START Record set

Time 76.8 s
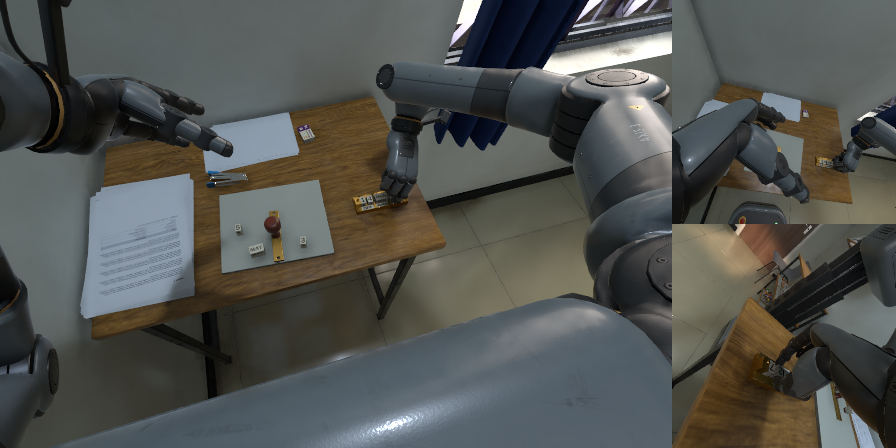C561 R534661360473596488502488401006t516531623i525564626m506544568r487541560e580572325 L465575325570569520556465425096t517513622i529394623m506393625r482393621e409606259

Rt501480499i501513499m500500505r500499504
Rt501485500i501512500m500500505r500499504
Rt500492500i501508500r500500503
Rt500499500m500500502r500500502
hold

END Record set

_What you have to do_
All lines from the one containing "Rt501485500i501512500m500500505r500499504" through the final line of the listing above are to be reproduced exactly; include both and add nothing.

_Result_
Rt501485500i501512500m500500505r500499504
Rt500492500i501508500r500500503
Rt500499500m500500502r500500502
hold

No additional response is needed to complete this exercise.